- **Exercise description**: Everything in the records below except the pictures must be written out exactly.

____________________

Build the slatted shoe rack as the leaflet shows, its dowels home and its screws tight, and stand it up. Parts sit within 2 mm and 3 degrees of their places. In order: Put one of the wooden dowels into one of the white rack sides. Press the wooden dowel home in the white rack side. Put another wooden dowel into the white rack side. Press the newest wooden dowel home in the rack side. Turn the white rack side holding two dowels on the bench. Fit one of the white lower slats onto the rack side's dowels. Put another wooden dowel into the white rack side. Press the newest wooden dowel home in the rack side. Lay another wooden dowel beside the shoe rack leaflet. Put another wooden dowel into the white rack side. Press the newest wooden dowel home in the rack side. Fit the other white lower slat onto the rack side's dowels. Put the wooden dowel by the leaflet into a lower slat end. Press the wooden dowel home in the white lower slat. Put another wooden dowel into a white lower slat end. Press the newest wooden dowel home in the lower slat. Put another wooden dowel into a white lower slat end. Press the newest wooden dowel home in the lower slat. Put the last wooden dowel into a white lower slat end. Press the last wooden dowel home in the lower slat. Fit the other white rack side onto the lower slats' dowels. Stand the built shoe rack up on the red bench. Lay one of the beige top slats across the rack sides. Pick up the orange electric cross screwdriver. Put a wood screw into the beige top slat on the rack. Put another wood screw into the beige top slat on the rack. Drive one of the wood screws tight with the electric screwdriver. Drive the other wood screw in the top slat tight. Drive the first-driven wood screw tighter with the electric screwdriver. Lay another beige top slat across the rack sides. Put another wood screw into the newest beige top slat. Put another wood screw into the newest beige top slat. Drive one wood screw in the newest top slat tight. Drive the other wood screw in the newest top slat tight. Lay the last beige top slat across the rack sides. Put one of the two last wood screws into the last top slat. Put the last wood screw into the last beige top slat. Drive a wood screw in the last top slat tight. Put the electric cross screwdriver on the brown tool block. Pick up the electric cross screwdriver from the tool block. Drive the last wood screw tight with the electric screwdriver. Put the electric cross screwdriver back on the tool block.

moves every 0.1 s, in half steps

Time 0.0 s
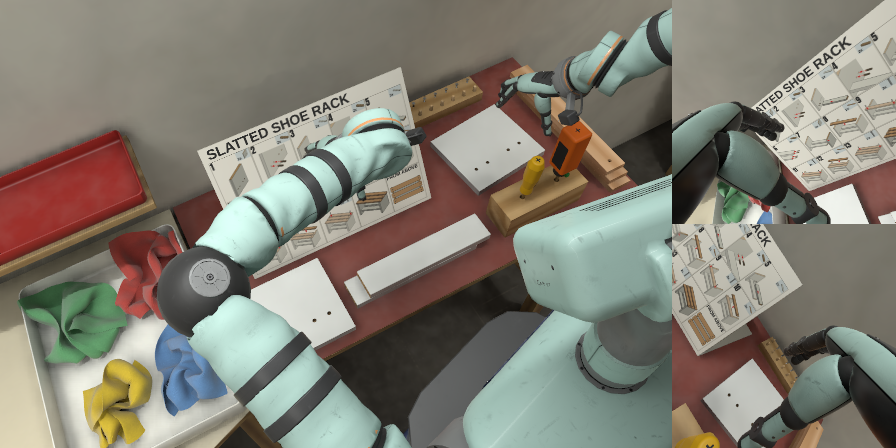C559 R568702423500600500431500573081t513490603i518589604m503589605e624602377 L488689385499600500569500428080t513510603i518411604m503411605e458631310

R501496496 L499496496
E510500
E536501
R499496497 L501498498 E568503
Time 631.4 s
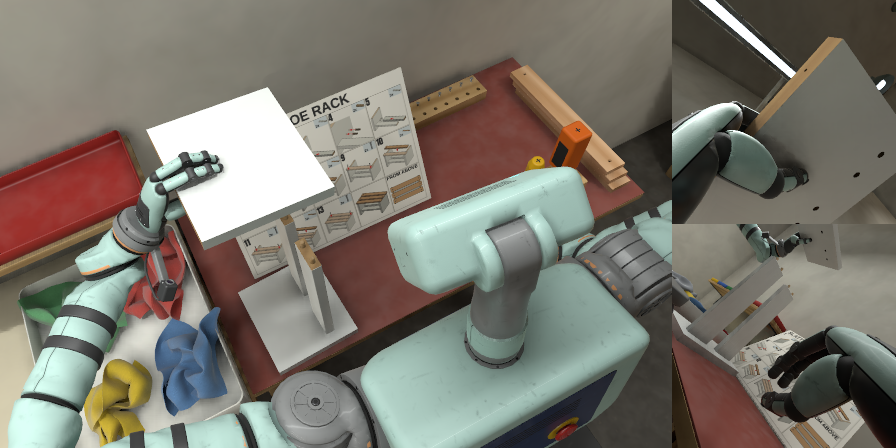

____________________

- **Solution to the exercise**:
Build the slatted shoe rack as the leaflet shows, its dowels home and its screws tight, and stand it up. Parts sit within 2 mm and 3 degrees of their places. In order: Put one of the wooden dowels into one of the white rack sides. Press the wooden dowel home in the white rack side. Put another wooden dowel into the white rack side. Press the newest wooden dowel home in the rack side. Turn the white rack side holding two dowels on the bench. Fit one of the white lower slats onto the rack side's dowels. Put another wooden dowel into the white rack side. Press the newest wooden dowel home in the rack side. Lay another wooden dowel beside the shoe rack leaflet. Put another wooden dowel into the white rack side. Press the newest wooden dowel home in the rack side. Fit the other white lower slat onto the rack side's dowels. Put the wooden dowel by the leaflet into a lower slat end. Press the wooden dowel home in the white lower slat. Put another wooden dowel into a white lower slat end. Press the newest wooden dowel home in the lower slat. Put another wooden dowel into a white lower slat end. Press the newest wooden dowel home in the lower slat. Put the last wooden dowel into a white lower slat end. Press the last wooden dowel home in the lower slat. Fit the other white rack side onto the lower slats' dowels. Stand the built shoe rack up on the red bench. Lay one of the beige top slats across the rack sides. Pick up the orange electric cross screwdriver. Put a wood screw into the beige top slat on the rack. Put another wood screw into the beige top slat on the rack. Drive one of the wood screws tight with the electric screwdriver. Drive the other wood screw in the top slat tight. Drive the first-driven wood screw tighter with the electric screwdriver. Lay another beige top slat across the rack sides. Put another wood screw into the newest beige top slat. Put another wood screw into the newest beige top slat. Drive one wood screw in the newest top slat tight. Drive the other wood screw in the newest top slat tight. Lay the last beige top slat across the rack sides. Put one of the two last wood screws into the last top slat. Put the last wood screw into the last beige top slat. Drive a wood screw in the last top slat tight. Put the electric cross screwdriver on the brown tool block. Pick up the electric cross screwdriver from the tool block. Drive the last wood screw tight with the electric screwdriver. Put the electric cross screwdriver back on the tool block.

moves every 0.1 s, in half steps

Time 0.0 s
C559 R568702423500600500431500573081t513490603i518589604m503589605e624602377 L488689385499600500569500428080t513510603i518411604m503411605e458631310

R501496496 L499496496
E510500
E536501
R499496497 L501498498 E568503
Time 631.4 s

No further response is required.